February 18, 2019   //   International Tax   //   By PKF International


The interest expense limitation rules were modified by the Tax Cuts and Jobs Act (TCJA) in December 2017. On 26 November 2018, the Internal Revenue Service (IRS) released proposed regulations and related guidance.

For multinational companies, it is important to know that the proposed regulations clarify that the changes to the interest expense limitation rules apply to controlled foreign corporations (CFCs) in the same manner they
apply to a domestic C corporation. For instance, the new interest limitation rules have to be used when computing subpart F income to be included in the taxable income of the parent company.
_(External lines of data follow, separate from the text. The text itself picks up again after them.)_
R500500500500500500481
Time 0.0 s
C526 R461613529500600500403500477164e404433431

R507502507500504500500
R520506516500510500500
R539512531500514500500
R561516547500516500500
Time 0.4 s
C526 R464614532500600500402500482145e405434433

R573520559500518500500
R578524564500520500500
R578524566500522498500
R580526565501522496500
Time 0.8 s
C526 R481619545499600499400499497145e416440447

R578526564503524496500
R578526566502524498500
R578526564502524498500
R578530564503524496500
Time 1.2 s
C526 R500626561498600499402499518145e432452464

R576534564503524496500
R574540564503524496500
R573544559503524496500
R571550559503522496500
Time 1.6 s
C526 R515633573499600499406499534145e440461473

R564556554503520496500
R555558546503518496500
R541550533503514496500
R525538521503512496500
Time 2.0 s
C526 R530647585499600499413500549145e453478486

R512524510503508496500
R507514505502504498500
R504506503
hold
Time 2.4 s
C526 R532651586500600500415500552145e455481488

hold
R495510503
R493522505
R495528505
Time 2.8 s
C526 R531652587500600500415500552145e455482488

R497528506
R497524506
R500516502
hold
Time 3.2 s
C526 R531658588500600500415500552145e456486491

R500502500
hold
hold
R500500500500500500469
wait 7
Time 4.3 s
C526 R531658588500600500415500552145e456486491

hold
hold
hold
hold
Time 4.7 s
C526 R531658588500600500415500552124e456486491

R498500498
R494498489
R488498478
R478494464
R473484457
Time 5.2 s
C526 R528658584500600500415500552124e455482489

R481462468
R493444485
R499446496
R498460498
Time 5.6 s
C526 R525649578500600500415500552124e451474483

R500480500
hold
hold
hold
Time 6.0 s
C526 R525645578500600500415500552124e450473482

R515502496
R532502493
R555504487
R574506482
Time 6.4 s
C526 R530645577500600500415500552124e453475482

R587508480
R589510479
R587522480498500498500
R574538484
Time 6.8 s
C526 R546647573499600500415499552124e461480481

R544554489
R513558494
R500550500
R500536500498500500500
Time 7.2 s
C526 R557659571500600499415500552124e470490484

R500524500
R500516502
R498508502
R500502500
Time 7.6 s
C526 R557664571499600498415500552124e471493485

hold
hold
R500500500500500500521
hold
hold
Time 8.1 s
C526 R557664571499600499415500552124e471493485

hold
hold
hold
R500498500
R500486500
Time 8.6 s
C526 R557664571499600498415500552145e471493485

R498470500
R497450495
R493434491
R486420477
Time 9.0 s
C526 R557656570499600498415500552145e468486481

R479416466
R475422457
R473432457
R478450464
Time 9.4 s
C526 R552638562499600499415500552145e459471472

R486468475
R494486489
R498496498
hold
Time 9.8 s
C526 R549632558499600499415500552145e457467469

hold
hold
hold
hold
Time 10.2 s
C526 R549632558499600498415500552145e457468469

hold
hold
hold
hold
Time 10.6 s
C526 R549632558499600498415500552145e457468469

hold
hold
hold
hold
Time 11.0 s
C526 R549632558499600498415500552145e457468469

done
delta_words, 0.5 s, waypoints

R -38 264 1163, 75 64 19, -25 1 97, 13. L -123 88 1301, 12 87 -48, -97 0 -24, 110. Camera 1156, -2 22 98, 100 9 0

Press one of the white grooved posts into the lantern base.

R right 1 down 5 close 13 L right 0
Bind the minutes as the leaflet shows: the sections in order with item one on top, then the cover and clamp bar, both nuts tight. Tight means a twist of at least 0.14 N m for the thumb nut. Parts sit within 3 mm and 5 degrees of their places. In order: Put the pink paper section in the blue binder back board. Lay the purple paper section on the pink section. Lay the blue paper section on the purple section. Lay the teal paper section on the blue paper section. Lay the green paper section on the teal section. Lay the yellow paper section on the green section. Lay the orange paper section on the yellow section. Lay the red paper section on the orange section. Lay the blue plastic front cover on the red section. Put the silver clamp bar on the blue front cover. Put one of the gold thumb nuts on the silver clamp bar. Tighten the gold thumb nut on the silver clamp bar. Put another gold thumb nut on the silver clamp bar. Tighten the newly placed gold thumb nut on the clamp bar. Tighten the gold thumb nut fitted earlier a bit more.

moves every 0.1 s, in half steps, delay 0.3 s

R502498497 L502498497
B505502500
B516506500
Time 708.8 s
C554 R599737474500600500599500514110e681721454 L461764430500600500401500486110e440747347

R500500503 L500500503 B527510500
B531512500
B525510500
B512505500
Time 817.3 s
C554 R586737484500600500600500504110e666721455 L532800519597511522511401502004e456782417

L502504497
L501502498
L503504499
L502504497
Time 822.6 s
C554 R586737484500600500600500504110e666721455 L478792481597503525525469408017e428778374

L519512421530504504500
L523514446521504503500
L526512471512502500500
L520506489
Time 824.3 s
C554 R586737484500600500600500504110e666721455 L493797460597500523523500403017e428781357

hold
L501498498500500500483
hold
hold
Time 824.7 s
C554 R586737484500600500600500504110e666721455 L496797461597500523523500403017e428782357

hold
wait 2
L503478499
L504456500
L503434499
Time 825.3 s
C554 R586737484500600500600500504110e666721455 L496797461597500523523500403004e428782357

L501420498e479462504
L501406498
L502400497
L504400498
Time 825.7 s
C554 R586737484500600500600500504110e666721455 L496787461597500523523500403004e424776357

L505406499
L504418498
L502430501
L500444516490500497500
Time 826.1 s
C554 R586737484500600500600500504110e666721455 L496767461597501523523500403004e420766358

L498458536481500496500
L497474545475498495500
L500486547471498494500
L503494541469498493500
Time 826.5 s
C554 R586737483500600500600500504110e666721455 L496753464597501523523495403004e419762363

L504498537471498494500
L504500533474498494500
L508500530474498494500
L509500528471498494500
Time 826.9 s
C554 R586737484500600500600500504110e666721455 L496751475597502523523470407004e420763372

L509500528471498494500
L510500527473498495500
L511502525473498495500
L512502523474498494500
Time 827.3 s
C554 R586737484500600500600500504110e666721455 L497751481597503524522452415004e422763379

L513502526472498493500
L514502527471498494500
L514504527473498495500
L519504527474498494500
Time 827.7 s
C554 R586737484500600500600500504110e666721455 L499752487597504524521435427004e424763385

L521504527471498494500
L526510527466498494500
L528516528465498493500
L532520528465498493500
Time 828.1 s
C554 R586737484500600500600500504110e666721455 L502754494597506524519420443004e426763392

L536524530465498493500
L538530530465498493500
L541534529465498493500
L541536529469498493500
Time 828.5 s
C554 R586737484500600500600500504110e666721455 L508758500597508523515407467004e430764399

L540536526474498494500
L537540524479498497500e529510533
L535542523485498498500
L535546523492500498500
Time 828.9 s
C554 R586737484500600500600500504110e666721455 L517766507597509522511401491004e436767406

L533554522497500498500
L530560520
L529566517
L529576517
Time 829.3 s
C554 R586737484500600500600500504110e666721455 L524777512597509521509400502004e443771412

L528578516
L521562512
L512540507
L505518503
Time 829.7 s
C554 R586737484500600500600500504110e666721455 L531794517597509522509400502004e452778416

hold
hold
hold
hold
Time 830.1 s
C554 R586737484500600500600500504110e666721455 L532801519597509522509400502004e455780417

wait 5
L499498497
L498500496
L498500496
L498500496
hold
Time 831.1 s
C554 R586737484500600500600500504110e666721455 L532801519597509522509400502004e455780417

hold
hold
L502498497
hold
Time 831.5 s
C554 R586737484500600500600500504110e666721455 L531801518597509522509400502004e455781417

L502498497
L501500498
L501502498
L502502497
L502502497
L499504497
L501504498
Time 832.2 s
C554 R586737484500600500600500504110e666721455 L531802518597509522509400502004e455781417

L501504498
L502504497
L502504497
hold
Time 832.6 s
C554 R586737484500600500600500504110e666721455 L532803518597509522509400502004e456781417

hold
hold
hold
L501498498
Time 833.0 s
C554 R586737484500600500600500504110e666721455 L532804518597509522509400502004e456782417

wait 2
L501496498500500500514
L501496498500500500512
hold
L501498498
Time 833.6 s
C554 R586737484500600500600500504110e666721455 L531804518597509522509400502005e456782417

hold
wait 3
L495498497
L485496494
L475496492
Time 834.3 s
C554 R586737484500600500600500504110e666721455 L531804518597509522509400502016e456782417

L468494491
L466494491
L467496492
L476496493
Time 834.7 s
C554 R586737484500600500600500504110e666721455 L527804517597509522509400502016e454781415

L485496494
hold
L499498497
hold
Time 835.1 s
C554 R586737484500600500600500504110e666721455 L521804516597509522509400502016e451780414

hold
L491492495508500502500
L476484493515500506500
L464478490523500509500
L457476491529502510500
However, the proposed regulations allude to certain cases where the application of the new interest limitation rules can be modified.

The Treasury Department and the IRS continue to study whether additional modifications to the application should be provided. This could include situations where a CFC is exempt from the application of the new interest limitation rules.

Taxpayers should look out for the publication of the Treasury decision adopting the proposed regulations as final in the Federal Register as the regulations are applicable to tax years ending after the date of the publication. However, taxpayers and their related parties may apply the proposed regulations to tax years ending after 31 December 2017 under certain conditions. Consequently, the proposed regulations would not be retroactive to the date that the TCJA was enacted.